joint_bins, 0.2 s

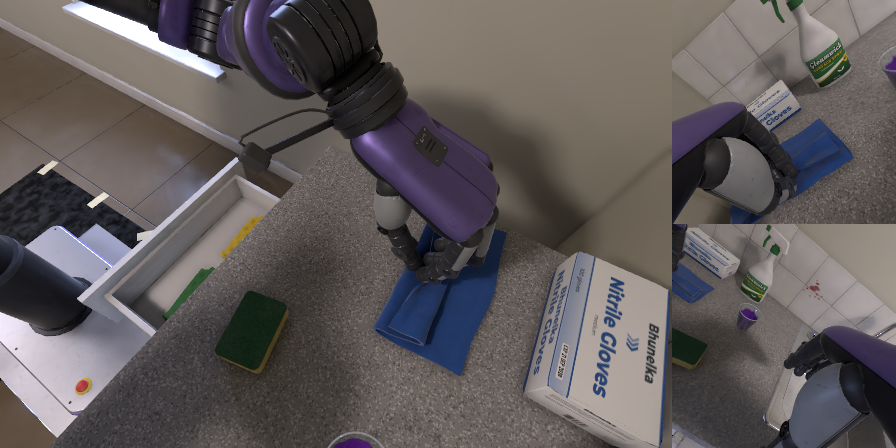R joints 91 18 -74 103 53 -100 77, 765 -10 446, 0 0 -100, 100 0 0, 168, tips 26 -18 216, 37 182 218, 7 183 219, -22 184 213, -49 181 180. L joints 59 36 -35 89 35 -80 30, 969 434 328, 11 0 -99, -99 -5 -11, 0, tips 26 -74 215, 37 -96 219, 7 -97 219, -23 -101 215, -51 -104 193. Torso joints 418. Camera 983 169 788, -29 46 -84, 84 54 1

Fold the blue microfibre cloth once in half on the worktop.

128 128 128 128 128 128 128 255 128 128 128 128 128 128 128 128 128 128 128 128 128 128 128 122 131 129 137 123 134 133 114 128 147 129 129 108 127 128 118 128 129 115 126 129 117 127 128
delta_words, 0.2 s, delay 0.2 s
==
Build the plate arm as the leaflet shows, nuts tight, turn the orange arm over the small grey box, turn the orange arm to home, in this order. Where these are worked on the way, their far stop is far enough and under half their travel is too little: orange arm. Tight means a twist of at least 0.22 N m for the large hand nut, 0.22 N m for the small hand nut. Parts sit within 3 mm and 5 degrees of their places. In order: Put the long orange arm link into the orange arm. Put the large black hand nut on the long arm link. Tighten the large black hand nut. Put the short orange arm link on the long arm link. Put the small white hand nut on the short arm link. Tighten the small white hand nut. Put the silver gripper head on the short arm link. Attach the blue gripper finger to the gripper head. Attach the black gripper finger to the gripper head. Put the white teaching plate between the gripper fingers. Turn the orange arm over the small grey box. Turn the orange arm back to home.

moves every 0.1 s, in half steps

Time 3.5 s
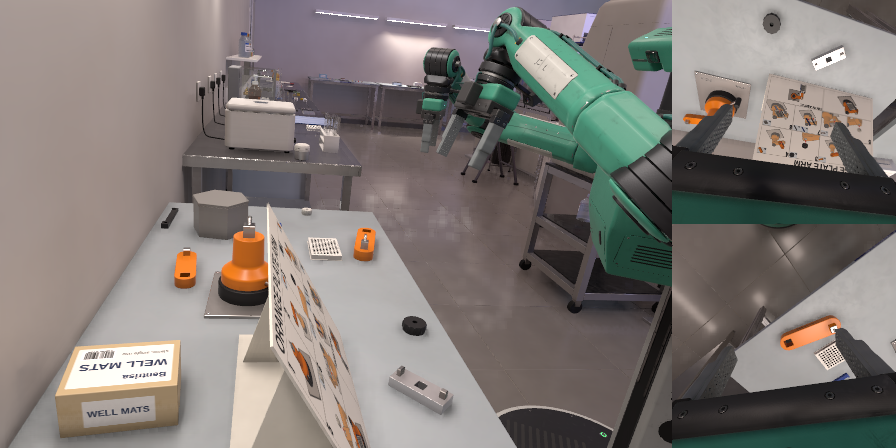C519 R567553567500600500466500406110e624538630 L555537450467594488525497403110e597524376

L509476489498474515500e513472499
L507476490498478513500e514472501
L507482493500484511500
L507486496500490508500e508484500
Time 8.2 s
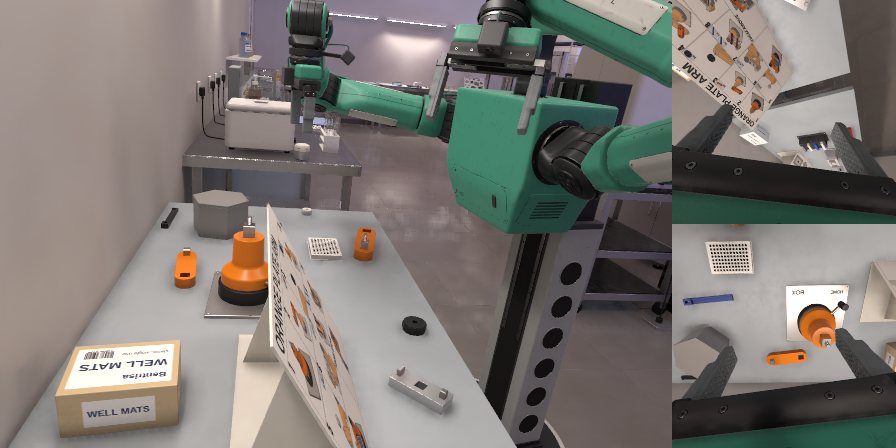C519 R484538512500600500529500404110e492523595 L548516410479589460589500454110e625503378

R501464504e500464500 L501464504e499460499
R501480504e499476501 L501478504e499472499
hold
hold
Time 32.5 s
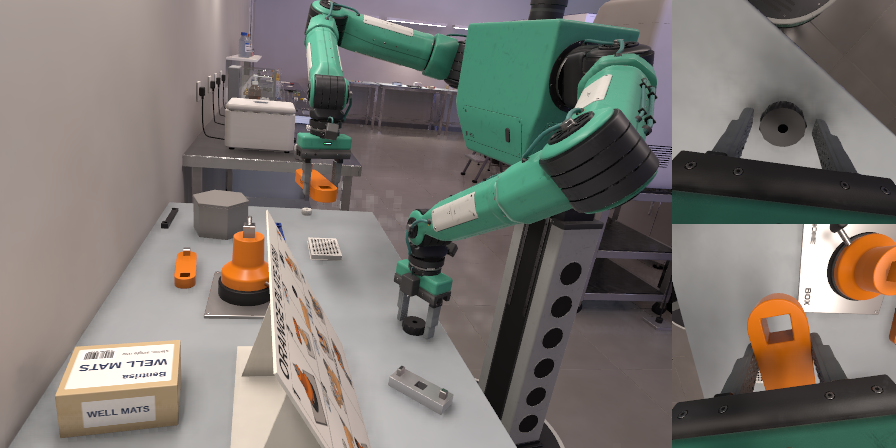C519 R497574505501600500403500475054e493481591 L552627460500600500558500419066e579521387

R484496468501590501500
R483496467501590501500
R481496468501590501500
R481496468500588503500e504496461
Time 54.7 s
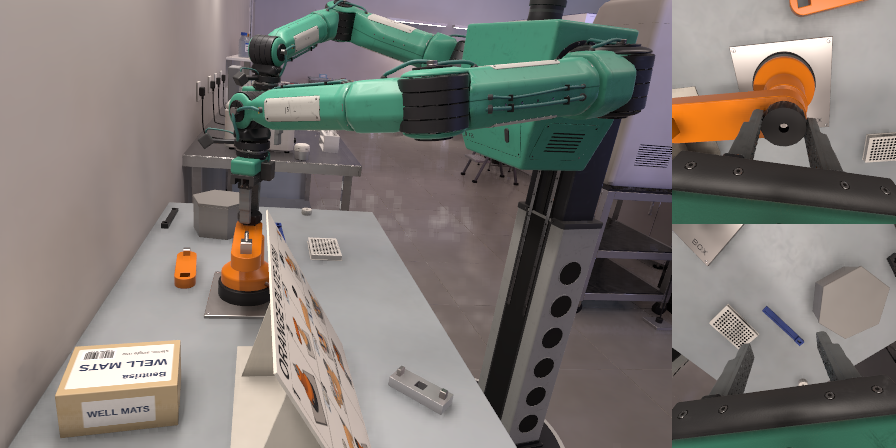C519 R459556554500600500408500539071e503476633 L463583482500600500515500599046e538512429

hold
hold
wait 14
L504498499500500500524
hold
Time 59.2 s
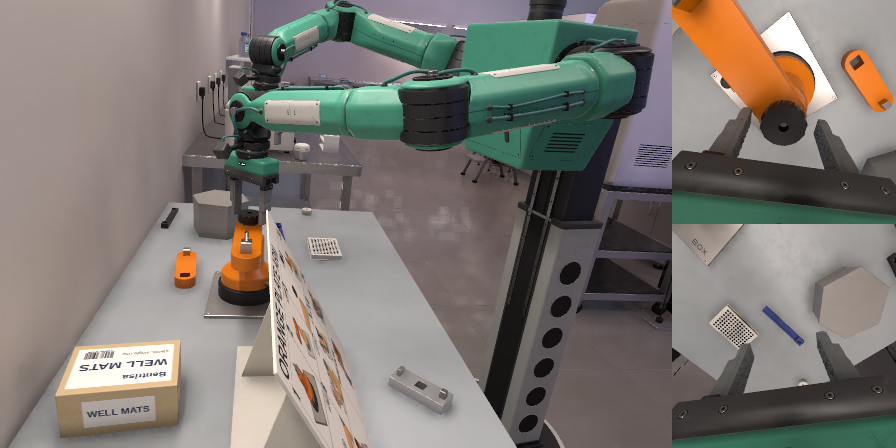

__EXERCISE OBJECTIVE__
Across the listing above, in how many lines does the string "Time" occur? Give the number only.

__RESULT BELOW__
5